Red-spotted Purple

Red-spotted Purple (Limenitis arthemis) is one of the more "cooperative" butterflies when it comes to getting close for a good look or a photo. With some things, using a flash up close washes out the color. With this, it helped bring out the blue iridescence. This species makes a harmless and tasty meal for any bird brave enough to eat one, but many get passed up because they resemble the toxic Pipevine Swallowtail.


Red in black, venom lack; red in yellow, kill a fellow...

This past weekend while visiting Brendan and Billi, we saw a snake that we've been looking forward to seeing for years. We found this Coral Snake (Micrurus tener) under a large sheet of bark on an old pine snag near Nacogdoches, TX. Although the neurotoxic venom from this species can be lethal to an adult human, Coral Snakes tend not to be very aggressive, and we were extremely careful while handling this one.


Golden-cheeked Warblers!

Yesterday, I got to see my first two Golden-cheeked Warblers (Dendroica chrysoparia).

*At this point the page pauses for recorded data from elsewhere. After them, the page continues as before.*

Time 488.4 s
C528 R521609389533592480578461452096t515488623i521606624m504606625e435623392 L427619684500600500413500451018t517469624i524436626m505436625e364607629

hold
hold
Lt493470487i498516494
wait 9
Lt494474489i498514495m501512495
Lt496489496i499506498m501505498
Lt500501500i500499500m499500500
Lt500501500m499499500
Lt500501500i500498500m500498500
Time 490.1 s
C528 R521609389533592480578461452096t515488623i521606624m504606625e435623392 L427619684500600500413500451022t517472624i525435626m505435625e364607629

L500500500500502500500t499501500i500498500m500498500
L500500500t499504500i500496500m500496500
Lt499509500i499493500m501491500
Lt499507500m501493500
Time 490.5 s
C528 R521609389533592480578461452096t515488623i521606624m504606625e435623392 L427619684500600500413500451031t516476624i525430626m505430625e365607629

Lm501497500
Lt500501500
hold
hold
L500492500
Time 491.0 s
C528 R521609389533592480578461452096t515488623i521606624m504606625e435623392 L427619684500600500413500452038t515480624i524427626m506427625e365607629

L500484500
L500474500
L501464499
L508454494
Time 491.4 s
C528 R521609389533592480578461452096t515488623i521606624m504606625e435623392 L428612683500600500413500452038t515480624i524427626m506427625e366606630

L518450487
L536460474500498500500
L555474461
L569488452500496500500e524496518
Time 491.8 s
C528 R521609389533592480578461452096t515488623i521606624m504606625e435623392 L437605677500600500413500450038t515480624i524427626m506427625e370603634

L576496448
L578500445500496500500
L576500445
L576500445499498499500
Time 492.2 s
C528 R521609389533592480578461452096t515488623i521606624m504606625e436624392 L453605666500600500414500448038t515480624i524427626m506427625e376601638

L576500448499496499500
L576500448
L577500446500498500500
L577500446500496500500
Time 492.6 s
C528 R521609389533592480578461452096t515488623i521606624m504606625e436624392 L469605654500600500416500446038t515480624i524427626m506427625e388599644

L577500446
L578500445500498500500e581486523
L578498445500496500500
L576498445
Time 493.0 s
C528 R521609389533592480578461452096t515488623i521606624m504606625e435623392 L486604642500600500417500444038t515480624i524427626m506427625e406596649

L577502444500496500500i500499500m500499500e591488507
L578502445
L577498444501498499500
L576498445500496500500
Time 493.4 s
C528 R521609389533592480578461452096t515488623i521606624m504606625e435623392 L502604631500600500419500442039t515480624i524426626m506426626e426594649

Today, a few of us got to catch them. I felt pretty nervous taking an endangered bird out of a net, but I think I'll get more used to it as I go.


Rio Grande Valley Trip

Sarah and I went with our friend Billi on a short but exciting trip to the southernmost part of Texas. We focused on birds, but enjoyed a lot more. We identified about 130 species of birds on the 2.5 day trip, and 33 of them were lifers for me.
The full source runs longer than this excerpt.